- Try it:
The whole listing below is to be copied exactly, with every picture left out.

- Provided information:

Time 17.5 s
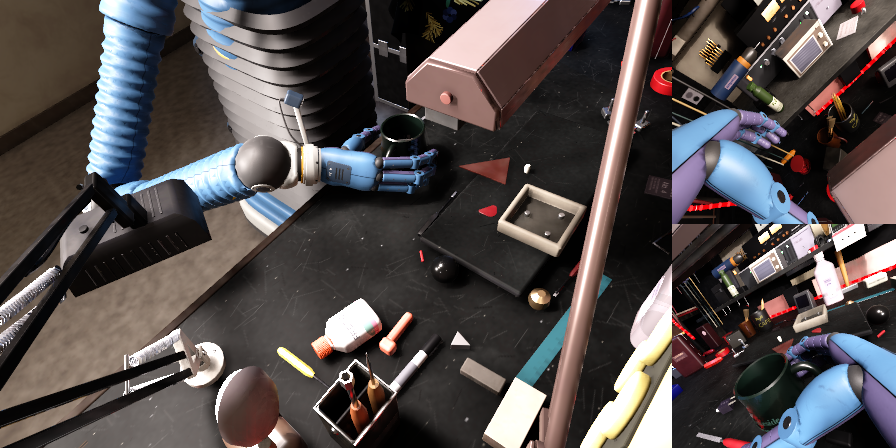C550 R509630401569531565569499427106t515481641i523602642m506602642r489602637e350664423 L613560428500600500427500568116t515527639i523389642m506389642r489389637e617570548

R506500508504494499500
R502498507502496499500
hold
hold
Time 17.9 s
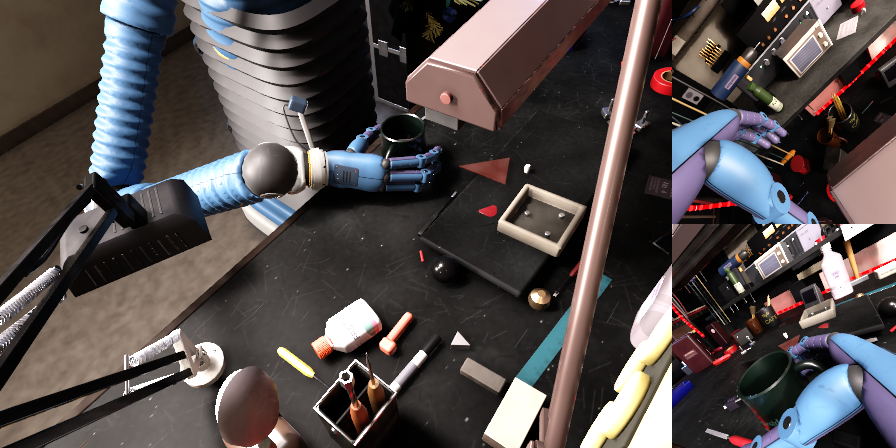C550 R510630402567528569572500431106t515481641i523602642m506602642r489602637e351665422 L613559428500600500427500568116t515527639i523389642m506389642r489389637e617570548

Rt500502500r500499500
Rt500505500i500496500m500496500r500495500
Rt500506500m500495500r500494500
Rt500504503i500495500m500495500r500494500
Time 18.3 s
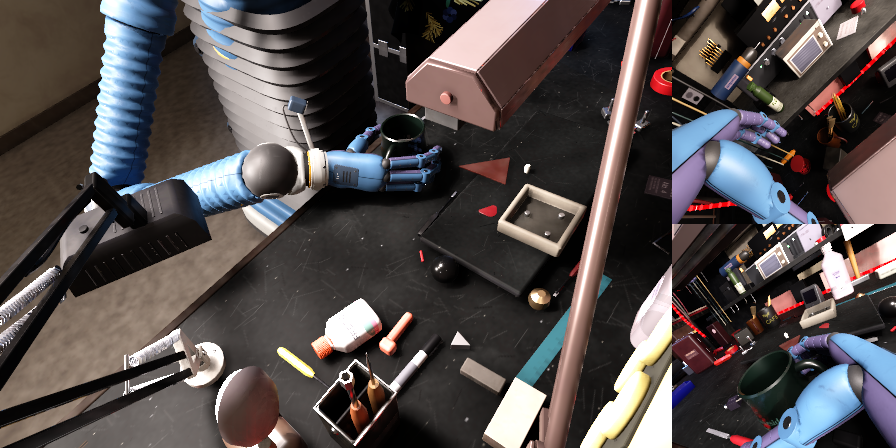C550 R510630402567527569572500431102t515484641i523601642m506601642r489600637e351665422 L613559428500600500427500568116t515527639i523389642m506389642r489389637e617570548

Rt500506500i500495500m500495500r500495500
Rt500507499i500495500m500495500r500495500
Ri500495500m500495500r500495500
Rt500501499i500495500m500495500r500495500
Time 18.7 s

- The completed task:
Time 17.5 s
C550 R509630401569531565569499427106t515481641i523602642m506602642r489602637e350664423 L613560428500600500427500568116t515527639i523389642m506389642r489389637e617570548

R506500508504494499500
R502498507502496499500
hold
hold
Time 17.9 s
C550 R510630402567528569572500431106t515481641i523602642m506602642r489602637e351665422 L613559428500600500427500568116t515527639i523389642m506389642r489389637e617570548

Rt500502500r500499500
Rt500505500i500496500m500496500r500495500
Rt500506500m500495500r500494500
Rt500504503i500495500m500495500r500494500
Time 18.3 s
C550 R510630402567527569572500431102t515484641i523601642m506601642r489600637e351665422 L613559428500600500427500568116t515527639i523389642m506389642r489389637e617570548

Rt500506500i500495500m500495500r500495500
Rt500507499i500495500m500495500r500495500
Ri500495500m500495500r500495500
Rt500501499i500495500m500495500r500495500
Time 18.7 s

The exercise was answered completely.